Cerita rekaan ini sengaja kutulis
di hari ultahku ini, 13 November 2014, sengaja kupost, tidak dikirim ke koran Minggu, sebagai tanda cintaku pada
kalian semua. Jika kalian minat membacanya, kusarankan untuk membaca
pelan-pelan, sampai tuntas. Membaca separuhnya niscaya akan membuatmu tidak
mendapatkan “sesuatu” di dalamnya. Maka bertahanlah untuk membacanya. Setelah
tuntas, mungkin, ada pelajaran teknik menulis cerpen yang bisa kalian dapatkan.

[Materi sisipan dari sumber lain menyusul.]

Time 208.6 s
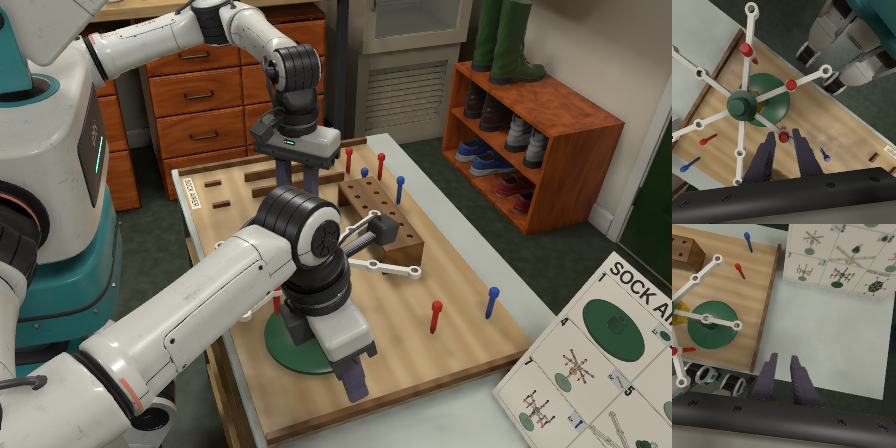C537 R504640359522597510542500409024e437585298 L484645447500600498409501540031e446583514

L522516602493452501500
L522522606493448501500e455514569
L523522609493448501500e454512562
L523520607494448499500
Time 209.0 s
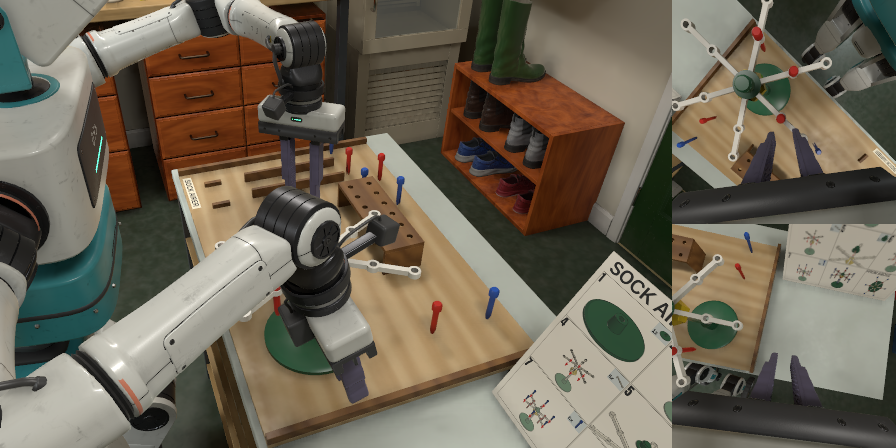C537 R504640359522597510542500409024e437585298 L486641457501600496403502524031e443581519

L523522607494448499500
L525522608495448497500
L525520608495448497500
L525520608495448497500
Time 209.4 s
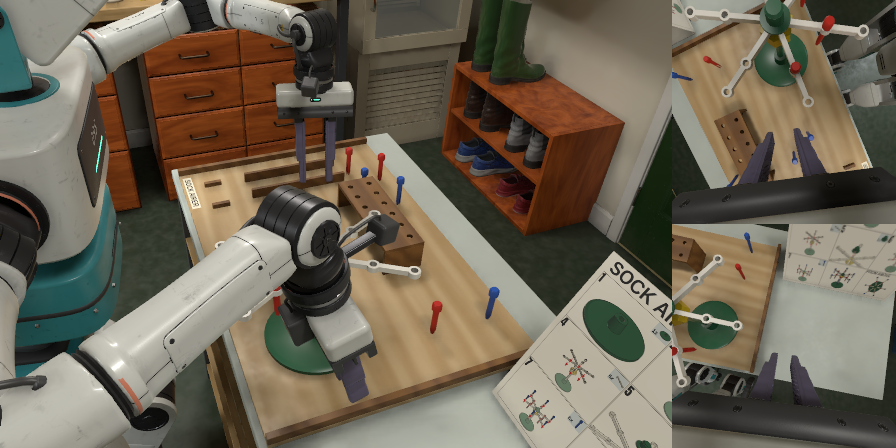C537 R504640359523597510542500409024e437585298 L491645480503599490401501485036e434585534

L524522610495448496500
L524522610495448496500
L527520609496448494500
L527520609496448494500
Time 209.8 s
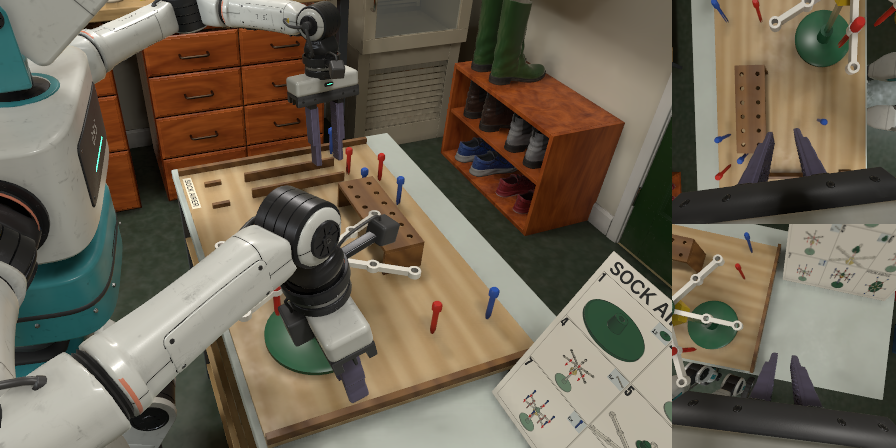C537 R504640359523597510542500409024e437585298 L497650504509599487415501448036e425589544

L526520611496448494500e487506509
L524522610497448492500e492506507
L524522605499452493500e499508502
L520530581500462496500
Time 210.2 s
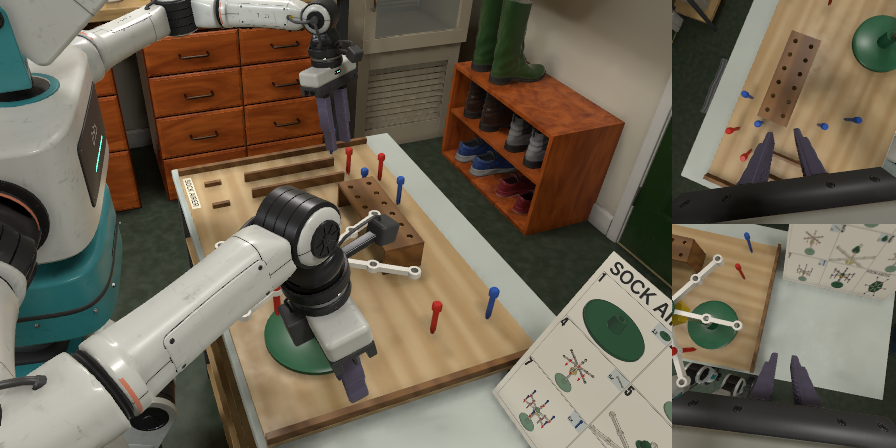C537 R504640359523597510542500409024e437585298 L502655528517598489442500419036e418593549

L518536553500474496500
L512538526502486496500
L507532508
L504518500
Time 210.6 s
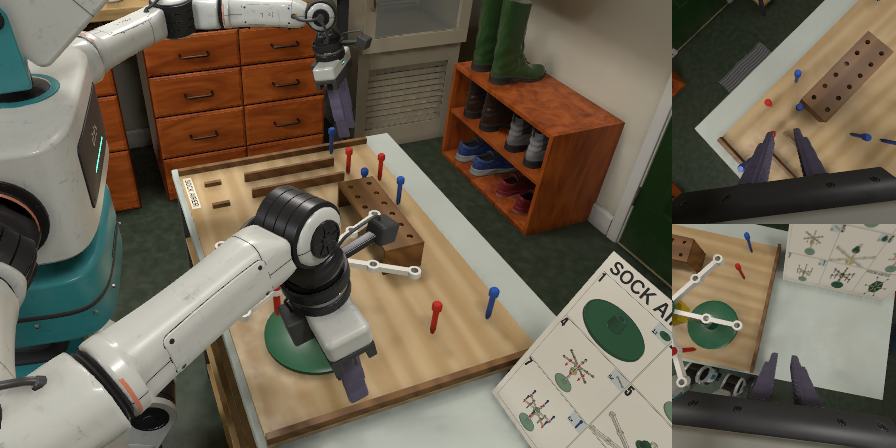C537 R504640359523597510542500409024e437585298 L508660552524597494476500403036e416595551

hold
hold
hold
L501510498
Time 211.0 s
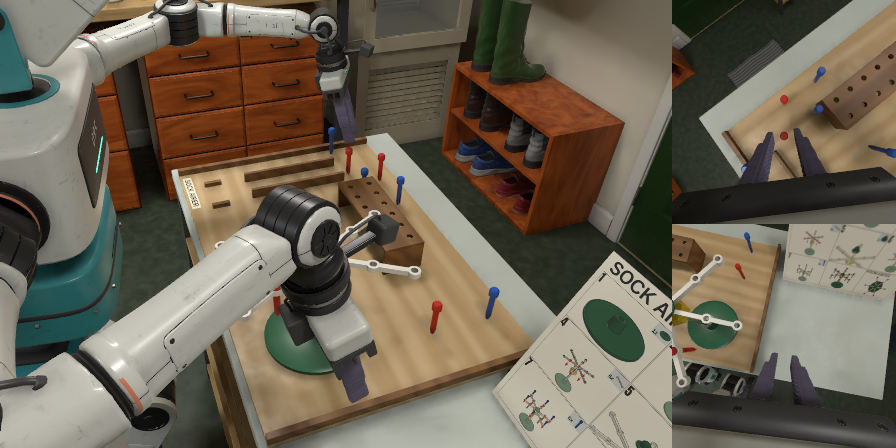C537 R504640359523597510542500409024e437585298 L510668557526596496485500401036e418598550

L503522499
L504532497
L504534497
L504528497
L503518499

Mungkin pula, ada pelajaran kehidupan di dalamnya. Jika kalian suka cerpen ini,
silakan dishare. Terima kasih untuk semua doa dan persahabatan yang telah
kalian jalinkan selama ini. God bless us.
Amin.
KUE TART YANG SETIA
DIJAGANYA
Cerpen Edi AH Iyubenu
Aysila
penggemar salad. Aku penggemar nasi pecel. Aysila pecandu spaghetti. Aku
pecandu bakmie Jawa. Aysila penyuka pop corn. Aku penyuka jagung rebus.

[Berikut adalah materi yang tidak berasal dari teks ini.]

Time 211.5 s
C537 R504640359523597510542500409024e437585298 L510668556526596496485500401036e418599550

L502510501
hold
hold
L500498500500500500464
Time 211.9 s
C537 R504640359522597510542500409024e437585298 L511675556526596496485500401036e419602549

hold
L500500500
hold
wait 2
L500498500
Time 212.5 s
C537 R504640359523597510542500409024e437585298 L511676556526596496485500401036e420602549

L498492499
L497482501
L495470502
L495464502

Aysila hobi mengunyah permen karet. Aku hobi menghisap rokok. Aysila gemar
terbahak. Aku gemar merenung. Kami sungguh berbeda, sangat berbeda, kendati
kami saling mengetahui betapa kami telah saling jatuh cinta sejak setahun
silam, persis saat Stefany mengajakku menikmati malam di sebuah kafe yang tak
banyak diketahui orang.
Tepat pada
hari ulang tahunku yang tak pernah kucatat sebagai hari yang istimewa, sebuah
SMS darinya hinggap ke handphone-ku berbarengan dengan lengking adzan
Maghrib di kejauhan.
“Aku buat surprise
untukmu, kamu harus datang dan melihatnya ya.”
Surprise?
gumamku. Harus?
Kutekan
tombol off handphone tanpa membalasnya sama sekali, sekalipun dalam hati
aku berjanji akan datang nanti jika urusanku sudah tuntas. Pukul 19.00, aku
membelah jalanan yang disaput gerimis, melintasi beberapa titik keramaian kota yang kian
menyebalkan ini, lalu berhenti di sebuah kafe yang setahun lalu kuketahui dari
Stefany. Saat aku sedang berulang tahun.
Kuhempaskan
tubuh di sofa yang empuk, tepat di sebuah sudut ruangan yang jika kudatang
sejam lagi niscaya telah diduduki orang lain. Kunyalakan handphone
sambil meletakkan laptop di atas meja, juga sebungkus rokok dan kontak
mobil. Aku tahu, Stefany akan datang terlambat beberapa menit, seperti
biasanya.
Sebuah message
masuk ke handphone-ku. “Kamu akan datang, kan?”
Aysila,
Aysila, gumamku. Kuketik cepat sebuah reply, “Ya, tunggu saja.”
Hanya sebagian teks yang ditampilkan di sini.